The NVIDIA RTX 3090 Ti, with its 24GB of GDDR6X VRAM, provides ample memory for running the Phi-3 Medium 14B model, especially when using INT8 quantization. The model requires approximately 14GB of VRAM in INT8, leaving a substantial 10GB headroom. This headroom is beneficial for handling larger context lengths, increasing batch sizes, or running other applications concurrently. The 3090 Ti's 1.01 TB/s memory bandwidth ensures efficient data transfer between the GPU and memory, which is crucial for maintaining high inference speeds.
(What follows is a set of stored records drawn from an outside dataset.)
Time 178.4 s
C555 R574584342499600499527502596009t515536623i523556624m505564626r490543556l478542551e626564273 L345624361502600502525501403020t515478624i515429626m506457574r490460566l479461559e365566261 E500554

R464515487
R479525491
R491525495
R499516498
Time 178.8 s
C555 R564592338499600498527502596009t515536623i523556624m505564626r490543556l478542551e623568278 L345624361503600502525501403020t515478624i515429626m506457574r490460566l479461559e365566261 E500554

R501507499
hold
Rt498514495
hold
Furthermore, the RTX 3090 Ti's Ampere architecture, equipped with 10752 CUDA cores and 336 Tensor cores, is well-suited for accelerating the matrix multiplications and other computations inherent in large language models. Tensor cores, specifically designed for deep learning workloads, significantly boost performance compared to using only CUDA cores. The estimated 60 tokens/sec performance is a reasonable expectation given the model size and GPU capabilities. However, actual performance can vary based on the specific inference framework used and the level of optimization applied.
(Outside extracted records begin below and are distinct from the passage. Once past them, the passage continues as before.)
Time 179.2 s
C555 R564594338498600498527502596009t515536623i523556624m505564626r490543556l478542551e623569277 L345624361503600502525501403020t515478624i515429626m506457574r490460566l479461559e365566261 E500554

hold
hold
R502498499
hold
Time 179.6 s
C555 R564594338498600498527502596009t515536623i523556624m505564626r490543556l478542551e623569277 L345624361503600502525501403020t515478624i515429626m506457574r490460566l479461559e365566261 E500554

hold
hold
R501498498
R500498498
To maximize performance, it's recommended to use an optimized inference framework such as `llama.cpp` or `vLLM`, which are designed to leverage the RTX 3090 Ti's hardware capabilities effectively. Experiment with different batch sizes to find the optimal balance between throughput and latency. While a batch size of 3 is a good starting point, increasing it might improve tokens/sec, but could also increase latency. Consider using techniques like speculative decoding if available in your chosen framework to further boost performance.
Also, ensure that the drivers are up to date to benefit from the latest performance improvements and bug fixes. Monitor GPU utilization and memory usage during inference to identify potential bottlenecks. If the model still doesn't fit in VRAM or if performance is insufficient, consider using further quantization to INT4, or offloading some layers to CPU, though this will impact speed.